Uma pequena sala de vinte metros quadrados. Estantes metálicas equipadas com ventilação, irrigação e luz artificial. Nelas, por mais improvável que possa parecer, crescem todos os dias rabanete, rúcula, acelga, cenoura, mostarda, agrião, brócolos, coentro, manjericão, ervilha, cebolinha e até jambu, planta nativa da região amazónica. A imagem incomum desta microárea de cultivo encontra-se numa antiga garagem em Antanhol reestruturada por André Aleixo, jovem estudante de Biologia que, há dois anos, está à frente do projeto Verdes do Mondego.

Trata-se de um ousado empreendimento de horticultura vertical com o cultivo de mais de vinte variedades de microvegetais que já podem ser saboreados em mais de dezoito restaurantes em Coimbra, além de serem comercializados todos os sábados no Mercado Municipal.

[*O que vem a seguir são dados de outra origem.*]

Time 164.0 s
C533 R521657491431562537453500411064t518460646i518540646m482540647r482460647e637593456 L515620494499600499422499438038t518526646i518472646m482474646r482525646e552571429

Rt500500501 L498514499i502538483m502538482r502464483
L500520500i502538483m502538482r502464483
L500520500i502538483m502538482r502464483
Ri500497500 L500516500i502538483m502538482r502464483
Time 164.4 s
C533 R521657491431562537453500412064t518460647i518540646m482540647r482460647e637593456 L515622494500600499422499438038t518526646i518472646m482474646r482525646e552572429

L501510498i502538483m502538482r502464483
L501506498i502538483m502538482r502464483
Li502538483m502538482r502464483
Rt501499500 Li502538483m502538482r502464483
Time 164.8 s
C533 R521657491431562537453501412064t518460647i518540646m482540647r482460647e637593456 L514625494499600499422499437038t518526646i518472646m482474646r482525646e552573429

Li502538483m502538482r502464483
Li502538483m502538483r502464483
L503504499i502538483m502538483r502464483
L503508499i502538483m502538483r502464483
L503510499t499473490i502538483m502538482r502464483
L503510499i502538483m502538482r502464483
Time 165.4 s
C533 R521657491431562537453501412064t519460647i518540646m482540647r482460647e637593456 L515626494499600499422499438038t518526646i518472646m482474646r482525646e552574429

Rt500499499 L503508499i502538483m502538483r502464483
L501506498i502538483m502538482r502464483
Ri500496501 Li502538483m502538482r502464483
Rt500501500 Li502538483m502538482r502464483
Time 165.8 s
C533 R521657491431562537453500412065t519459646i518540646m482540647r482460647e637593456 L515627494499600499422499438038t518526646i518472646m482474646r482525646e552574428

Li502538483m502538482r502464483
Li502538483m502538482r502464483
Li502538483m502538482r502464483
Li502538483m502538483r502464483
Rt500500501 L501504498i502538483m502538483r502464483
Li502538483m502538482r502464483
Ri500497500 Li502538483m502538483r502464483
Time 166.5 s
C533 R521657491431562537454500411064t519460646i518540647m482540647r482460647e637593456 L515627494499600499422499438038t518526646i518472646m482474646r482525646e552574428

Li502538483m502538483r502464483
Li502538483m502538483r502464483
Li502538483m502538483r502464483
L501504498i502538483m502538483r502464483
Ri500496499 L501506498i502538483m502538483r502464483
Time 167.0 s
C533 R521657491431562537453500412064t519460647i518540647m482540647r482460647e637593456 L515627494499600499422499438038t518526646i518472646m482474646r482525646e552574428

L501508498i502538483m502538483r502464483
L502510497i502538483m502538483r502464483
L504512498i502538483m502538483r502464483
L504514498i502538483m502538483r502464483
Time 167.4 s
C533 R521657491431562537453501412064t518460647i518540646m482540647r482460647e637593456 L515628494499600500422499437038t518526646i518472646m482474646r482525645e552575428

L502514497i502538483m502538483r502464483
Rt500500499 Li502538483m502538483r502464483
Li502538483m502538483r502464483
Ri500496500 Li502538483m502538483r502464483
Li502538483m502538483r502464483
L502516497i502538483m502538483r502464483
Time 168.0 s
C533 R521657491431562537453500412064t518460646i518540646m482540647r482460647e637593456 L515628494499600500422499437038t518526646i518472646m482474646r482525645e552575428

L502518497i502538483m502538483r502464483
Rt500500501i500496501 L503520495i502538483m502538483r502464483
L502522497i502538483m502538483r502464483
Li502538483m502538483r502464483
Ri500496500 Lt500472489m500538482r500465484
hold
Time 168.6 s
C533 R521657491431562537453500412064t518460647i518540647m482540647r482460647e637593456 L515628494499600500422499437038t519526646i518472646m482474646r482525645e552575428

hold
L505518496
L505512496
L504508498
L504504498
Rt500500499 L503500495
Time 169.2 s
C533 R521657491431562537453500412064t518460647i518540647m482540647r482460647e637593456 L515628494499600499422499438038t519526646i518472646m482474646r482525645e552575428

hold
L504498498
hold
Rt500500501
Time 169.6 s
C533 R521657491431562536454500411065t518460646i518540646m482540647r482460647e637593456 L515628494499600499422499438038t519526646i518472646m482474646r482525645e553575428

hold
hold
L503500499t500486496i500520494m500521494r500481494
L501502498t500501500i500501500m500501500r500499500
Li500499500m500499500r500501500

A inovação é a semente que vigora em todas as fases deste projeto e a solução para uma série de entraves naturais comuns àqueles que se propõem a adentrar no mundo do plantio e da colheita. Sem que seja necessário um terreno em excelentes condições e ausente dos riscos climáticos, a cultura dos microvegetais realizada por André Aleixo acontece inteiramente em ambiente controlado e com o mínimo de impacto possível na natureza.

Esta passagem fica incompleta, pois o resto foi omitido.